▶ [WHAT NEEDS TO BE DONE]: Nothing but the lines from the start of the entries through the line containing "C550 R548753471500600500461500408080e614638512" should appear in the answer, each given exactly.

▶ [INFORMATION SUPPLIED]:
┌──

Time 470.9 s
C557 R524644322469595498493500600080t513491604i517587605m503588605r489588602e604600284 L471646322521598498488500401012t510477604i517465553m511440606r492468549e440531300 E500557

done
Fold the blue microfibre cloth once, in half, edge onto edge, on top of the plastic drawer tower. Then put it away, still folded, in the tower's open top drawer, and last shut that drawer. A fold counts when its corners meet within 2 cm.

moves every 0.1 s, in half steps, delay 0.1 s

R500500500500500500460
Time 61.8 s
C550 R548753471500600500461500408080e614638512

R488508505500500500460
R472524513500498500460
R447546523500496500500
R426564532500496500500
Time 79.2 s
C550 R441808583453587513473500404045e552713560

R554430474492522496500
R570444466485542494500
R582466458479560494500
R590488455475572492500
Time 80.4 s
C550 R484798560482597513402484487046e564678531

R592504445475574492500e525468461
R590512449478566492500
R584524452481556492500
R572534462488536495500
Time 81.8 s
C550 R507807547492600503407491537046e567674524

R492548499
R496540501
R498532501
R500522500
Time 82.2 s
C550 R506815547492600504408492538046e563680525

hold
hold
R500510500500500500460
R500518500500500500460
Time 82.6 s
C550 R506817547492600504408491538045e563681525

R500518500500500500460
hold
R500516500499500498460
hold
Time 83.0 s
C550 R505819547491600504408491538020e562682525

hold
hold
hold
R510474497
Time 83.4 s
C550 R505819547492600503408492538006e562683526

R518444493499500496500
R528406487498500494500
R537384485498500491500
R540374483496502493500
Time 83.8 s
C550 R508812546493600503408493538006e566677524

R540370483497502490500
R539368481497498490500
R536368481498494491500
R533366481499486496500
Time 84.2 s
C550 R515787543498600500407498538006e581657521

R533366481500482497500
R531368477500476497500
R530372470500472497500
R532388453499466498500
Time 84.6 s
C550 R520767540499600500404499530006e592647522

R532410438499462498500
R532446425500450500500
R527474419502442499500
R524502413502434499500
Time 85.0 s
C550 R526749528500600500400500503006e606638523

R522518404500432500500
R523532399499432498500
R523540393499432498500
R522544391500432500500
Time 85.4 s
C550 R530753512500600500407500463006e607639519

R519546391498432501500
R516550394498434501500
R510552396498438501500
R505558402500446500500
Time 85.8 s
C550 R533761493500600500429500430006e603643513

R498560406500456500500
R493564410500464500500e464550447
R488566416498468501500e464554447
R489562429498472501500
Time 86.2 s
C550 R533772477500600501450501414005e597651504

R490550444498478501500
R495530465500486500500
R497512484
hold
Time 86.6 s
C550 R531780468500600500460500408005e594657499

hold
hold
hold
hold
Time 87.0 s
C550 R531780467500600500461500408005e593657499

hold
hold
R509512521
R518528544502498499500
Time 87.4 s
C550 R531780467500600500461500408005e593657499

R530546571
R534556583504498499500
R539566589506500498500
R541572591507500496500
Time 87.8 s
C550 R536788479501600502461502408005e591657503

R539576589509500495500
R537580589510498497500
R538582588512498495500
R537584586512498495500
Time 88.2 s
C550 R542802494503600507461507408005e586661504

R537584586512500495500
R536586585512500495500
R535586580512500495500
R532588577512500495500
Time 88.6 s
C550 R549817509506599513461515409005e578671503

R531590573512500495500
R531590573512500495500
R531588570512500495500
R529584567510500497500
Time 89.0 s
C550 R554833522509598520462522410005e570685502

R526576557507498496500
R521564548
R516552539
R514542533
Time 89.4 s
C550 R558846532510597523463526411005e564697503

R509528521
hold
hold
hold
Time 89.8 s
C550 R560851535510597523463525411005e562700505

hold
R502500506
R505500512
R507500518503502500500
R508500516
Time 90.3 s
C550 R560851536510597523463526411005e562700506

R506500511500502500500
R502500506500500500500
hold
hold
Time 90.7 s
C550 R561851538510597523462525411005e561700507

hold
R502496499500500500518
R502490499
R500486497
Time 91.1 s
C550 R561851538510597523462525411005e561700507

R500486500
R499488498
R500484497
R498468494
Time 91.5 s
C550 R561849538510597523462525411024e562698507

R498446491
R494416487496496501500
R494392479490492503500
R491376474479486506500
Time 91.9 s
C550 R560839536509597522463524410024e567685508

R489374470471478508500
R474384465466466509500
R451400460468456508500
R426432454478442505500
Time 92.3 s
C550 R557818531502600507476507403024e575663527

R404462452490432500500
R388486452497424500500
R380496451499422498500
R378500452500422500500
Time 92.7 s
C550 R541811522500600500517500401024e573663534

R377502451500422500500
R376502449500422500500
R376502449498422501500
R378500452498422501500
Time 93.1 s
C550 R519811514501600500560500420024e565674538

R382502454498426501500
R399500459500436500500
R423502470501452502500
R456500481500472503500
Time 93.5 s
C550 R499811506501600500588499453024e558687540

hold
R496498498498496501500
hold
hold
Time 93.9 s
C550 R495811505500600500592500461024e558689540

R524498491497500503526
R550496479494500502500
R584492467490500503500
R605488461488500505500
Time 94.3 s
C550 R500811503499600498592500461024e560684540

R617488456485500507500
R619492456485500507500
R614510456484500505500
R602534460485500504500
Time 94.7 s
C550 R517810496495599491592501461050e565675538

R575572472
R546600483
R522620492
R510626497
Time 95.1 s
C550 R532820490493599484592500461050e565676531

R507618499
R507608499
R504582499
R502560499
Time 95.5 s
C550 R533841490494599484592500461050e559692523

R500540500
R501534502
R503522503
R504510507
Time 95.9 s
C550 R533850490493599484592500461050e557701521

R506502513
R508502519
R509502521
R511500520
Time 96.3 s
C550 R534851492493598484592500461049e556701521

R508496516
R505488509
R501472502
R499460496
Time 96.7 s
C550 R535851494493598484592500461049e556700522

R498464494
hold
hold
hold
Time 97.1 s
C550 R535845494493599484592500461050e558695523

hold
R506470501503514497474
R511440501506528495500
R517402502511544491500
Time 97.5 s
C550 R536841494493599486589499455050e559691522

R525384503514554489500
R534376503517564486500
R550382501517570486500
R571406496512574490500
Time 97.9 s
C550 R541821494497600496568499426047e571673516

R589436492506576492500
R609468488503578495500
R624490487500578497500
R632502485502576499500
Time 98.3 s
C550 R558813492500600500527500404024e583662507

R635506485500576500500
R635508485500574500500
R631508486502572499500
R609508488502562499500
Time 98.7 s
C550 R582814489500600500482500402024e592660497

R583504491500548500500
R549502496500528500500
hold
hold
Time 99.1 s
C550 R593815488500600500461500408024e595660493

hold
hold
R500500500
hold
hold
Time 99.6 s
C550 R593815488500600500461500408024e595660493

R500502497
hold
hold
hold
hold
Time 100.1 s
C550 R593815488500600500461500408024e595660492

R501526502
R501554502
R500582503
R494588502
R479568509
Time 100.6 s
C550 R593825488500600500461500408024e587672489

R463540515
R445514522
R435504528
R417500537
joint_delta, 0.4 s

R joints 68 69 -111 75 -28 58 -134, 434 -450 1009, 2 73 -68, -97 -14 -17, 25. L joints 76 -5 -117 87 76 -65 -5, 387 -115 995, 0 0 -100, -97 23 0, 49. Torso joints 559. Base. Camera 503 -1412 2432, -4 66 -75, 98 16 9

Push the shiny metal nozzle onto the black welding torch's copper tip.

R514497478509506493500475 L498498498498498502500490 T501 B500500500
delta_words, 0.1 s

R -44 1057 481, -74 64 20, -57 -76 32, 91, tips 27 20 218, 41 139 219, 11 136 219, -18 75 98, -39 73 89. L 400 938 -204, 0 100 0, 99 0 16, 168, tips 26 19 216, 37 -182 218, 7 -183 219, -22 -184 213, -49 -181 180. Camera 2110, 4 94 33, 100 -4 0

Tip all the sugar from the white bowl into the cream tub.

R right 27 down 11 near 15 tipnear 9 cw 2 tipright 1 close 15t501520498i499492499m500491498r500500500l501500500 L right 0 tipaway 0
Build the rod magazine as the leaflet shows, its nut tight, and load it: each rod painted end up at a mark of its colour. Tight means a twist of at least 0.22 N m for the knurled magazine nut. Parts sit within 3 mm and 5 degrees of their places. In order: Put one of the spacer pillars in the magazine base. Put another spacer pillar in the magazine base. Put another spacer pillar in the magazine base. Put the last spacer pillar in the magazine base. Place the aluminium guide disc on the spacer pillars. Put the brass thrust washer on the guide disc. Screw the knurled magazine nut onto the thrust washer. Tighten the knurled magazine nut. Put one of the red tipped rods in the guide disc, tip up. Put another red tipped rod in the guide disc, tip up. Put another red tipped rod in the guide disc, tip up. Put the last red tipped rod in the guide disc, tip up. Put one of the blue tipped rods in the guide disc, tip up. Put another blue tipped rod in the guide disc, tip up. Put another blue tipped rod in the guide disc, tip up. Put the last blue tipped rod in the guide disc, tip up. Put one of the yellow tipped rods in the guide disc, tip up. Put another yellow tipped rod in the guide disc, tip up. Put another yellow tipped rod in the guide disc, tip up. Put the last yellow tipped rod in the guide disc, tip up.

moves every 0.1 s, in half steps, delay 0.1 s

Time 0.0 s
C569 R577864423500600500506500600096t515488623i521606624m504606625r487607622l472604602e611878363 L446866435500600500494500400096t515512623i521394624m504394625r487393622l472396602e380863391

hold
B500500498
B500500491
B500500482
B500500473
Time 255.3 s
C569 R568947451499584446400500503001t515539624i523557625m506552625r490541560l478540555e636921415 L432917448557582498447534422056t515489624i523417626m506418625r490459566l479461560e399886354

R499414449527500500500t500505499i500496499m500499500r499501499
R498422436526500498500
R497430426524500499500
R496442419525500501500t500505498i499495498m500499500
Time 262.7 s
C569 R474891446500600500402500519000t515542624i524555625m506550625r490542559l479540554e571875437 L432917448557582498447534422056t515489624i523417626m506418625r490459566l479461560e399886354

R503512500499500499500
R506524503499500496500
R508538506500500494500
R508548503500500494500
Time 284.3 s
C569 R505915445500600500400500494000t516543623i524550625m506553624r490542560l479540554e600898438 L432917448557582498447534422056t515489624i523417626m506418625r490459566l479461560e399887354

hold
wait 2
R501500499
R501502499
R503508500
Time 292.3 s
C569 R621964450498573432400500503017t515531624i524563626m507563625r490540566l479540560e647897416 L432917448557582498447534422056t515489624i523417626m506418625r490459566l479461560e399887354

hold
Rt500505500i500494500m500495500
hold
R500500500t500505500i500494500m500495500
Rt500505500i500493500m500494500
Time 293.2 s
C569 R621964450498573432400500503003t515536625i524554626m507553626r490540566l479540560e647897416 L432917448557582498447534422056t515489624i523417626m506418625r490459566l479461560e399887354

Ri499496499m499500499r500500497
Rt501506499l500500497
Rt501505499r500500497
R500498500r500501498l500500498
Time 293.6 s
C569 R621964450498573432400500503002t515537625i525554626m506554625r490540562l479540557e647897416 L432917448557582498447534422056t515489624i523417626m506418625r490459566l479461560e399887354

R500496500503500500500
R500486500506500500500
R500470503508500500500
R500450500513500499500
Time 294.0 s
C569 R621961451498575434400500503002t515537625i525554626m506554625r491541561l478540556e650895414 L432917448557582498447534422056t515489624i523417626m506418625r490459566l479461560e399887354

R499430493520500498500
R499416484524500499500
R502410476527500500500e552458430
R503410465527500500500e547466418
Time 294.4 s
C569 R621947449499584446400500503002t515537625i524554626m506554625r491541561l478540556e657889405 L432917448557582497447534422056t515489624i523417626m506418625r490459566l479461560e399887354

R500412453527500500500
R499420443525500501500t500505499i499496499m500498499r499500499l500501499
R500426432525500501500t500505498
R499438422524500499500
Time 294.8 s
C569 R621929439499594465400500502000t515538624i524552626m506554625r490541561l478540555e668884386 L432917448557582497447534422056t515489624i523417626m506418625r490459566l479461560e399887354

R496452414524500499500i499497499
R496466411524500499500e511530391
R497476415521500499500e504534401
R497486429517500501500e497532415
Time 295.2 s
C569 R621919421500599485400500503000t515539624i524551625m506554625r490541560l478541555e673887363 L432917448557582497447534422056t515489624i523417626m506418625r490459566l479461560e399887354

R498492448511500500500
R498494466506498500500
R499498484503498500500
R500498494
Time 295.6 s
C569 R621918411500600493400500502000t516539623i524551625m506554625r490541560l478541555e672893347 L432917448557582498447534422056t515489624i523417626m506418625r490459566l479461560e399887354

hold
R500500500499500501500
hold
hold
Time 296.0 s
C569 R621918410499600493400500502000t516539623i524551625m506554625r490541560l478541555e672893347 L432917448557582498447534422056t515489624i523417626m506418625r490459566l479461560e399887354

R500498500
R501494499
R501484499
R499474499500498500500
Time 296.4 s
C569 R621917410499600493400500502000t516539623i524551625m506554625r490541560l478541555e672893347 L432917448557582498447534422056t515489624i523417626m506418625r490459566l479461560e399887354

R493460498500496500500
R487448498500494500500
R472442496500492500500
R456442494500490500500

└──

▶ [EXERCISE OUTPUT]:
Time 470.9 s
C557 R524644322469595498493500600080t513491604i517587605m503588605r489588602e604600284 L471646322521598498488500401012t510477604i517465553m511440606r492468549e440531300 E500557

done
Fold the blue microfibre cloth once, in half, edge onto edge, on top of the plastic drawer tower. Then put it away, still folded, in the tower's open top drawer, and last shut that drawer. A fold counts when its corners meet within 2 cm.

moves every 0.1 s, in half steps, delay 0.1 s

R500500500500500500460
Time 61.8 s
C550 R548753471500600500461500408080e614638512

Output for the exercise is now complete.